Pete Mangurian

Biographical details
- Born: June 17, 1955 (age 70) Los Angeles, California, U.S.

Playing career
- 1975–1978: LSU
- Position: Defensive tackle

Coaching career (HC unless noted)
- 1979–1980: SMU (assistant OL)
- 1981: New Mexico State (OL)
- 1982–1983: Stanford (OL)
- 1984–1987: LSU (OL)
- 1988–1990: Denver Broncos (TE/HB)
- 1991–1992: Denver Broncos (OL)
- 1993–1996: New York Giants (OL)
- 1997: Atlanta Falcons (OL)
- 1998–2000: Cornell
- 2001–2002: Atlanta Falcons (OL)
- 2003: Atlanta Falcons (OC)
- 2005–2008: New England Patriots (TE)
- 2009–2010: Tampa Bay Buccaneers (OL)
- 2012–2014: Columbia
- 2020: Tampa Bay Vipers (TE)
- 2023: San Antonio Brahmas (OL)

Head coaching record
- Overall: 19–41

= Pete Mangurian =

American football player and coach (born 1955)

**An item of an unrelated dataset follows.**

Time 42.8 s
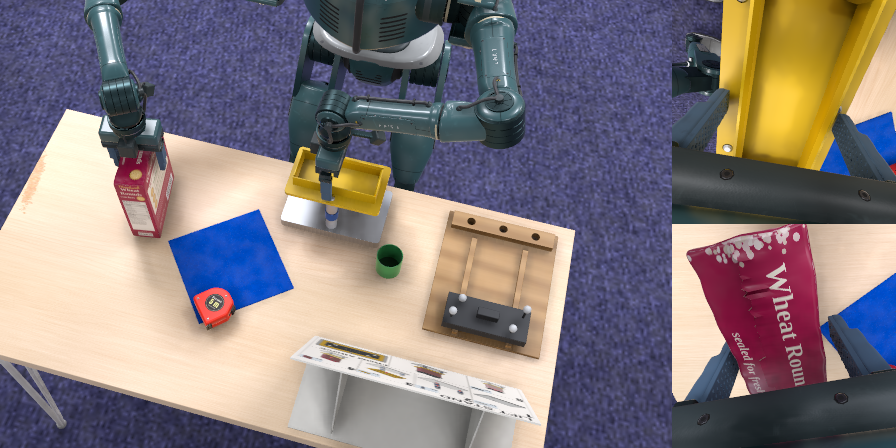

Peter K. Mangurian (born June 17, 1955) is an American football coach and former player. He was formerly the tight ends coach for the Tampa Bay Vipers of the XFL and Offensive line coach for the San Antonio Brahmas. Mangurian has been a longtime assistant coach in the National Football League (NFL) as a tight end coach, offensive line coach, and offensive coordinator. He has coached in two Super Bowls and two Pro Bowls and numerous playoff appearances during his tenure as an NFL coach. Mangurian also was the head football coach at Cornell University from 1998 to 2000 and at Columbia University from 2012 to 2014.

==Playing career==
Mangurian attended Louisiana State University from 1975 to 1978, where he played football as a defensive tackle. He was a member of Delta Kappa Epsilon fraternity.

==Coaching career==
===College===
Mangurian began his coaching career as the assistant offensive line coach at Southern Methodist University in 1979 through 1980. In 1981, he spent one season at New Mexico State University as their offensive line coach. He then moved to Stanford University as their offensive line coach in 1982 and 1983 before returning to his alma mater, Louisiana State University, as their offensive line coach from 1984 to 1987. LSU went to four Bowl games during his time in Baton Rouge. Mangurian returned to the college ranks from 1998–2000 as Head Coach of Cornell University. He later returned to the Ivy League as Head Coach of Columbia University in December 2011.

===NFL===
Mangurian was hired by head coach Dan Reeves of the Denver Broncos in 1988 and served as the team's tight ends/H-backs coach until before the 1991 season, when he was promoted to the offensive line position. He coached in Super Bowl XXIV against the San Francisco 49ers. He also coached in the Pro Bowl in 1991. Mangurian followed Reeves to the New York Giants in 1993 as their offensive line coach. He was with the Giants for four years as their offensive line coach. Mangurian again followed Reeves as his offensive line coach, this time to the Atlanta Falcons. However, after one season, Mangurian left the Falcons to become head coach at Cornell. In 2001, Mangurian returned to Reeves staff in Atlanta as offensive line coach, and was promoted to offensive coordinator for the 2003 season. The New England Patriots hired him as their tight end coach in 2005. He was with the Patriots for four years and coached in Super Bowl XLII against the Giants. He then went on to coach the offensive line for Tampa Bay for two years.

===XFL===
In 2019, Mangurian became the tight ends coach for the Tampa Bay Vipers of the XFL under Marc Trestman.
Mangurian was officially hired by the San Antonio Brahmas on September 13, 2022

Mangurian retired following the 2023 XFL season after the departure of Head Coach Hines Ward.

==Head coaching record==

| Year | Team | Overall | Conference | Standing | Bowl/playoffs |
Cornell Big Red (Ivy League) (1998–2000)
| 1998 | Cornell | 4–6 | 1–6 | T–7th |  |
| 1999 | Cornell | 7–3 | 5–2 | 3rd |  |
| 2000 | Cornell | 5–5 | 5–2 | 2nd |  |
| Cornell: |  | 16–14 | 11–10 |  |  |  |  |  |
Columbia Lions (Ivy League) (2012–2014)
| 2012 | Columbia | 3–7 | 2–5 | T–6th |  |
| 2013 | Columbia | 0–10 | 0–7 | 8th |  |
| 2014 | Columbia | 0–10 | 0–7 | 8th |  |
| Columbia: |  | 3–27 | 2–19 |  |  |  |  |  |
| Total: |  | 19–41 |  |  |  |  |  |  |  |

==Personal life==
Mangurian and his wife Amy have three children, Lauren, Katie and Will.